Ostensibly, Pope Benedict is in Turkey to try to heal the wounds of words he repeated a while ago agitating the Muslim world. Although Turkey is sort of a secular nation, its Muslims were outraged by Benedict. He is there to smooth things over repeating the formula “I misspoke” or “You misunderstood what I meant”. But we forget the Schism that broke Christendom apart over language, distance and doctrinal differences over a thousand years ago. Then, too, the changes crumbled the Ottoman Empire and ended just as World War II began, Turkey became a separate and then a modern nation under a remarkable man, Kemal Ataturk.

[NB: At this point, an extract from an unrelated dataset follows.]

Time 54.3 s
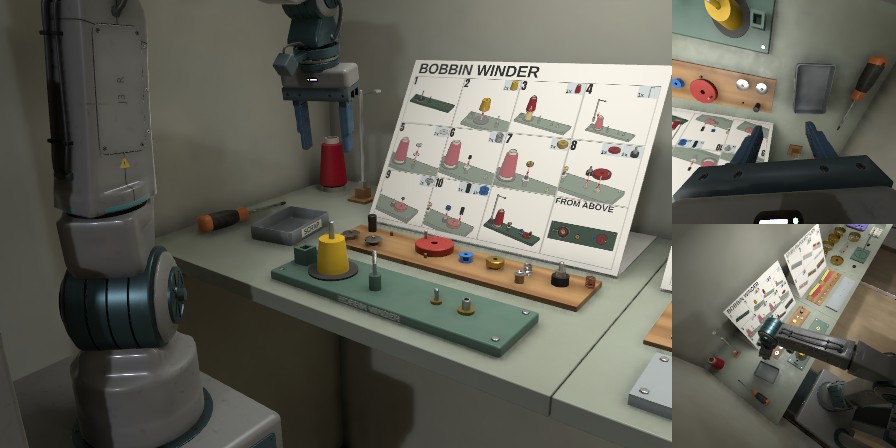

The differences between Islamic entities that arose out of the Saharan desert from its parent theological ancestors, the Jews and Christians, are still there. The religion of Muhammad was formed by an illiterate, itinerant salesman who fought the Pagans in his homeland and listened to voices and personages of the Angel Gabriel. He became convinced that “Allah”, among the gods of his people, was the one true God. He rounded out the monotheism introduced by the Jews so that there were three voices of one God. One voice spoke in Hebrew and Aramaic, another in Latin and the last in Arabic. This became the norm in the first thousand years after the arrival of Jesus in ancient Israel.

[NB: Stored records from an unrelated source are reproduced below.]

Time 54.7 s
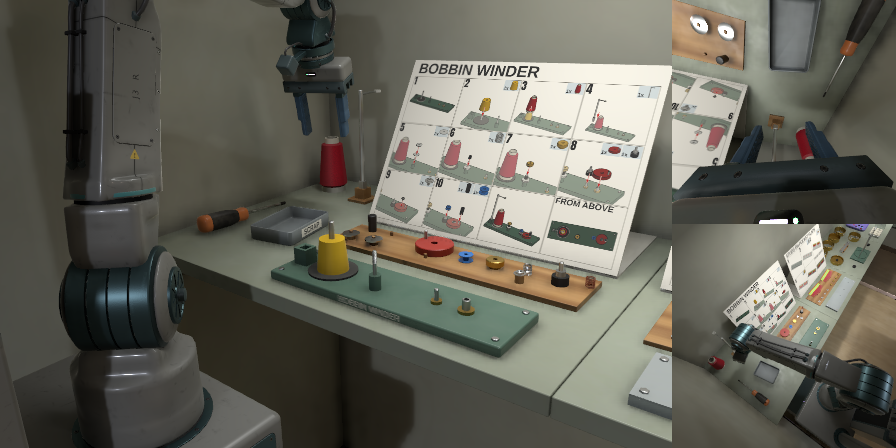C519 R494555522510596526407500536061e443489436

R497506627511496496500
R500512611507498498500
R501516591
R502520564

But, the Pope-Patriarch division within Christianity became known as the Great Schism. This is confused by the Schism between Catholics rooted in Rome and a break-away Papacy in France that was healed after a fashion to be later broken apart. This was when Germans followed Luther in a Reformation that still goes on today throughout the word of Christendom. But, Benedict, heir to the Healer Pope, John XX111, has seen fit to try to smooth waters and see if a common language can be adopted by Latin speaking Catholics and Greek Speaking Orthodox Christians and their scion, Russian speaking Orthodox Christians. It was a terrible wrenching apart of what was called Catholic (meaning universal) Christianity and seems to be insoluble today as it ever was.
The political problem is having Asia Minor, defined now as Turkey, become part of NATO - which is nowhere near the Atlantic. It could be considered by a stretch of imagination as European (The Ottomans were described as the Sick Man of Europe). That is one political reason for Benedict to be making an appearance in Turkey today.
Benedict is no John or John Paul. Events have swept away times which might have been amenable to going back and undoing the knots in the socio-religious-political fabric of time. Now we are facing a clash between Islam and “others”. The problem has legs. It seems to have a will and destination of its own.